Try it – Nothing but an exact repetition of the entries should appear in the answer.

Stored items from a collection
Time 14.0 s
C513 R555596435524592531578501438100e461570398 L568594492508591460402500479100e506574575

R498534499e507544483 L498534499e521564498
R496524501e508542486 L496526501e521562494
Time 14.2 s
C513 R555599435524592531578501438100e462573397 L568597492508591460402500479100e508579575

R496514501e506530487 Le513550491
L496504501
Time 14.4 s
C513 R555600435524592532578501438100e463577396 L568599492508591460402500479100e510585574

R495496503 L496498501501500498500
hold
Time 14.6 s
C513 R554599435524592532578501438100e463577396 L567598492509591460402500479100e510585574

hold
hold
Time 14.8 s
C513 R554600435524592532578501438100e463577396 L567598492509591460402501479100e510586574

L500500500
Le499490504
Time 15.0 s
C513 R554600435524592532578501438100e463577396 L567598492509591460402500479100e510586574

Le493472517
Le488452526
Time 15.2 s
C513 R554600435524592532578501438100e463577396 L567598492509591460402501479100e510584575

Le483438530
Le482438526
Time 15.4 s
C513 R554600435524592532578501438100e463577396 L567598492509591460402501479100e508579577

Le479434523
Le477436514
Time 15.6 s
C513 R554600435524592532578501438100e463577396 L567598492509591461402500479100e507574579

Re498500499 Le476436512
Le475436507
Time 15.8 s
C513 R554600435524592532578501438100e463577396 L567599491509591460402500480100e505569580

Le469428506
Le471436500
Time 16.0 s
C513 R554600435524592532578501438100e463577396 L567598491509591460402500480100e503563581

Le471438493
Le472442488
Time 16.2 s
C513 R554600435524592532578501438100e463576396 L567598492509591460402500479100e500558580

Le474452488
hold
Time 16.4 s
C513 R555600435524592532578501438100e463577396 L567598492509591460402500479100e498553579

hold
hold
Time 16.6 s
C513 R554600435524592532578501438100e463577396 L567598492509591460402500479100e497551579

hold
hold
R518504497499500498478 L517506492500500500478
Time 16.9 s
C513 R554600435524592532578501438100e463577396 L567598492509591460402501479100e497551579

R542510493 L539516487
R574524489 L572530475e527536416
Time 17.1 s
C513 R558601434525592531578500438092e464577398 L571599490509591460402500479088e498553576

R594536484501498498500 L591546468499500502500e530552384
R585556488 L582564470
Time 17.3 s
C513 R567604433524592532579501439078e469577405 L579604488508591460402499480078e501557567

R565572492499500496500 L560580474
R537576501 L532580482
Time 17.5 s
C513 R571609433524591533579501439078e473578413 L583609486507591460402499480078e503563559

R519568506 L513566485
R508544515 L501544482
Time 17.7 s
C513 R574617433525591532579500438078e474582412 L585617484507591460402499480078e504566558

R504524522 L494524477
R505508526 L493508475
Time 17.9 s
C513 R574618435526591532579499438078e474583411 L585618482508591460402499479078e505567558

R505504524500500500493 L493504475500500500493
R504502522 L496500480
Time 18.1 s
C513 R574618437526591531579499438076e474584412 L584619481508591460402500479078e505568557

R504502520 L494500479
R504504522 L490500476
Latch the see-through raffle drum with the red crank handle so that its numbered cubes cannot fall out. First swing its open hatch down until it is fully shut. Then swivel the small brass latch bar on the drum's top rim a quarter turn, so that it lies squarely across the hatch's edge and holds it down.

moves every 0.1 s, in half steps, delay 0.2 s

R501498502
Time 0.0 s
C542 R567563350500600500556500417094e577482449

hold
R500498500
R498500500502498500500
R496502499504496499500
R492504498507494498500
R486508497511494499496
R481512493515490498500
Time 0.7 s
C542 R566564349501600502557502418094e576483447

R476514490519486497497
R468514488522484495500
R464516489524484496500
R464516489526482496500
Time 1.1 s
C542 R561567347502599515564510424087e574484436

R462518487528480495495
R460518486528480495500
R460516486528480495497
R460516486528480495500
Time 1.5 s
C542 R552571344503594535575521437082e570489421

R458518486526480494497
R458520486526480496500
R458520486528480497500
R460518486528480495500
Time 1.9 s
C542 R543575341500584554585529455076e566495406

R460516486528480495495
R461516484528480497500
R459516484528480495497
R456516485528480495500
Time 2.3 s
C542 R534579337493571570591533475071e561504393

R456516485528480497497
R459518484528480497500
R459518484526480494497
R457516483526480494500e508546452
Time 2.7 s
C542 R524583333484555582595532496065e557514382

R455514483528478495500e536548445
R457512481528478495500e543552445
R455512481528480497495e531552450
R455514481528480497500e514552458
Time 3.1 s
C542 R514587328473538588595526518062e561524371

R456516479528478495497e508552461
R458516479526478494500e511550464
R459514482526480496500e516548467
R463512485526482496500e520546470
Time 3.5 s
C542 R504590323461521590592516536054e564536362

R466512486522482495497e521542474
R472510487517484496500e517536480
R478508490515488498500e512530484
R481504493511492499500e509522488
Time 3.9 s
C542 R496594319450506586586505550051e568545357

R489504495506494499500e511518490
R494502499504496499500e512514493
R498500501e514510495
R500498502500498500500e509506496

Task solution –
Time 14.0 s
C513 R555596435524592531578501438100e461570398 L568594492508591460402500479100e506574575

R498534499e507544483 L498534499e521564498
R496524501e508542486 L496526501e521562494
Time 14.2 s
C513 R555599435524592531578501438100e462573397 L568597492508591460402500479100e508579575

R496514501e506530487 Le513550491
L496504501
Time 14.4 s
C513 R555600435524592532578501438100e463577396 L568599492508591460402500479100e510585574

R495496503 L496498501501500498500
hold
Time 14.6 s
C513 R554599435524592532578501438100e463577396 L567598492509591460402500479100e510585574

hold
hold
Time 14.8 s
C513 R554600435524592532578501438100e463577396 L567598492509591460402501479100e510586574

L500500500
Le499490504
Time 15.0 s
C513 R554600435524592532578501438100e463577396 L567598492509591460402500479100e510586574

Le493472517
Le488452526
Time 15.2 s
C513 R554600435524592532578501438100e463577396 L567598492509591460402501479100e510584575

Le483438530
Le482438526
Time 15.4 s
C513 R554600435524592532578501438100e463577396 L567598492509591460402501479100e508579577

Le479434523
Le477436514
Time 15.6 s
C513 R554600435524592532578501438100e463577396 L567598492509591461402500479100e507574579

Re498500499 Le476436512
Le475436507
Time 15.8 s
C513 R554600435524592532578501438100e463577396 L567599491509591460402500480100e505569580

Le469428506
Le471436500
Time 16.0 s
C513 R554600435524592532578501438100e463577396 L567598491509591460402500480100e503563581

Le471438493
Le472442488
Time 16.2 s
C513 R554600435524592532578501438100e463576396 L567598492509591460402500479100e500558580

Le474452488
hold
Time 16.4 s
C513 R555600435524592532578501438100e463577396 L567598492509591460402500479100e498553579

hold
hold
Time 16.6 s
C513 R554600435524592532578501438100e463577396 L567598492509591460402500479100e497551579

hold
hold
R518504497499500498478 L517506492500500500478
Time 16.9 s
C513 R554600435524592532578501438100e463577396 L567598492509591460402501479100e497551579

R542510493 L539516487
R574524489 L572530475e527536416
Time 17.1 s
C513 R558601434525592531578500438092e464577398 L571599490509591460402500479088e498553576

R594536484501498498500 L591546468499500502500e530552384
R585556488 L582564470
Time 17.3 s
C513 R567604433524592532579501439078e469577405 L579604488508591460402499480078e501557567

R565572492499500496500 L560580474
R537576501 L532580482
Time 17.5 s
C513 R571609433524591533579501439078e473578413 L583609486507591460402499480078e503563559

R519568506 L513566485
R508544515 L501544482
Time 17.7 s
C513 R574617433525591532579500438078e474582412 L585617484507591460402499480078e504566558

R504524522 L494524477
R505508526 L493508475
Time 17.9 s
C513 R574618435526591532579499438078e474583411 L585618482508591460402499479078e505567558

R505504524500500500493 L493504475500500500493
R504502522 L496500480
Time 18.1 s
C513 R574618437526591531579499438076e474584412 L584619481508591460402500479078e505568557

R504502520 L494500479
R504504522 L490500476
Latch the see-through raffle drum with the red crank handle so that its numbered cubes cannot fall out. First swing its open hatch down until it is fully shut. Then swivel the small brass latch bar on the drum's top rim a quarter turn, so that it lies squarely across the hatch's edge and holds it down.

moves every 0.1 s, in half steps, delay 0.2 s

R501498502
Time 0.0 s
C542 R567563350500600500556500417094e577482449

hold
R500498500
R498500500502498500500
R496502499504496499500
R492504498507494498500
R486508497511494499496
R481512493515490498500
Time 0.7 s
C542 R566564349501600502557502418094e576483447

R476514490519486497497
R468514488522484495500
R464516489524484496500
R464516489526482496500
Time 1.1 s
C542 R561567347502599515564510424087e574484436

R462518487528480495495
R460518486528480495500
R460516486528480495497
R460516486528480495500
Time 1.5 s
C542 R552571344503594535575521437082e570489421

R458518486526480494497
R458520486526480496500
R458520486528480497500
R460518486528480495500
Time 1.9 s
C542 R543575341500584554585529455076e566495406

R460516486528480495495
R461516484528480497500
R459516484528480495497
R456516485528480495500
Time 2.3 s
C542 R534579337493571570591533475071e561504393

R456516485528480497497
R459518484528480497500
R459518484526480494497
R457516483526480494500e508546452
Time 2.7 s
C542 R524583333484555582595532496065e557514382

R455514483528478495500e536548445
R457512481528478495500e543552445
R455512481528480497495e531552450
R455514481528480497500e514552458
Time 3.1 s
C542 R514587328473538588595526518062e561524371

R456516479528478495497e508552461
R458516479526478494500e511550464
R459514482526480496500e516548467
R463512485526482496500e520546470
Time 3.5 s
C542 R504590323461521590592516536054e564536362

R466512486522482495497e521542474
R472510487517484496500e517536480
R478508490515488498500e512530484
R481504493511492499500e509522488
Time 3.9 s
C542 R496594319450506586586505550051e568545357

R489504495506494499500e511518490
R494502499504496499500e512514493
R498500501e514510495
R500498502500498500500e509506496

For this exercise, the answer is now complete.